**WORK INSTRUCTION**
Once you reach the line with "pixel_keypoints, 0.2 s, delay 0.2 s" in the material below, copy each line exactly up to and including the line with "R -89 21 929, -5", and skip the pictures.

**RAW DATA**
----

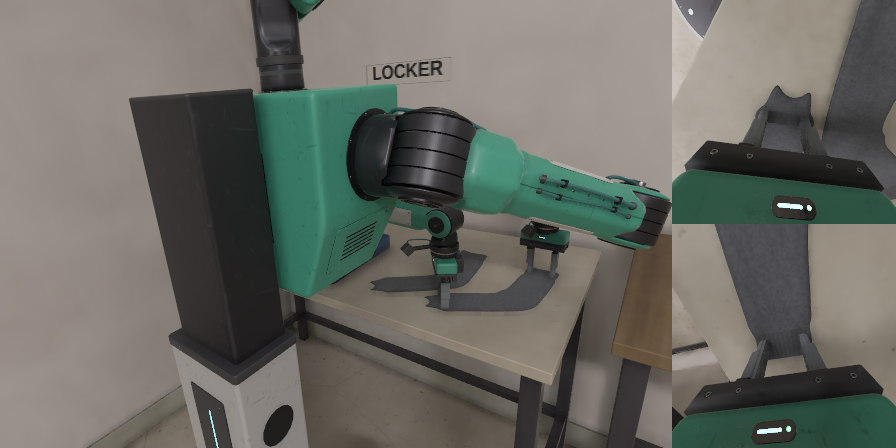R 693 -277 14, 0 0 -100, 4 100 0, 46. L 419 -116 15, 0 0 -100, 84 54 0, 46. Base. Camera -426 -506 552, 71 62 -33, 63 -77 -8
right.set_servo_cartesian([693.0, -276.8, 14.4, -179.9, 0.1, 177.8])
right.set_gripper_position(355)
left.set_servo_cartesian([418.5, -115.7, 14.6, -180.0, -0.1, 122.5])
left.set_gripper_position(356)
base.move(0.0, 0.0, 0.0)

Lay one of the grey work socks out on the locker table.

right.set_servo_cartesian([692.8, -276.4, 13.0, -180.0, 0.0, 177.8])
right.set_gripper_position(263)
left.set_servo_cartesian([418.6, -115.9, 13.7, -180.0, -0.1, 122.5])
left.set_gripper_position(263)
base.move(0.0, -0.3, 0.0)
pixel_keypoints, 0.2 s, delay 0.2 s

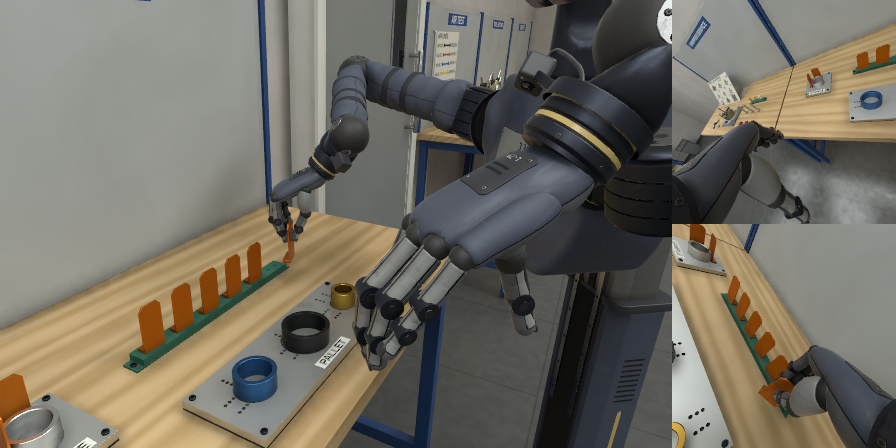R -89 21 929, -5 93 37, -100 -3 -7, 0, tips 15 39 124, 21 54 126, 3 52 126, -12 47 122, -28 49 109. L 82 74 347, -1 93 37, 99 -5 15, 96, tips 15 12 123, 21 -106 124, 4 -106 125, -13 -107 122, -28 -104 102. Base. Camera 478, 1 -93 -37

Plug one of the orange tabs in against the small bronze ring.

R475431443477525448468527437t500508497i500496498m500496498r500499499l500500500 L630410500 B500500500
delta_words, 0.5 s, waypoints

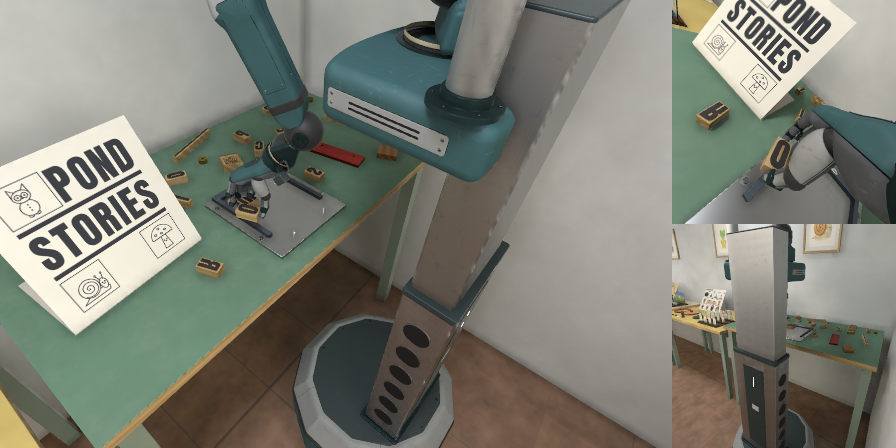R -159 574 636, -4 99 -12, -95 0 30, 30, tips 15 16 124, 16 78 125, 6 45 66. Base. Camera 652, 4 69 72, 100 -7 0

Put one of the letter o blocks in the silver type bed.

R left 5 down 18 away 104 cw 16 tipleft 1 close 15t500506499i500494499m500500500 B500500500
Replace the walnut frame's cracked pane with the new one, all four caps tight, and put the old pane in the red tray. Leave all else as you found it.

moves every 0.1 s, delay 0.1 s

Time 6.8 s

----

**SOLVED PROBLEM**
pixel_keypoints, 0.2 s, delay 0.2 s

R -89 21 929, -5 93 37, -100 -3 -7, 0, tips 15 39 124, 21 54 126, 3 52 126, -12 47 122, -28 49 109. L 82 74 347, -1 93 37, 99 -5 15, 96, tips 15 12 123, 21 -106 124, 4 -106 125, -13 -107 122, -28 -104 102. Base. Camera 478, 1 -93 -37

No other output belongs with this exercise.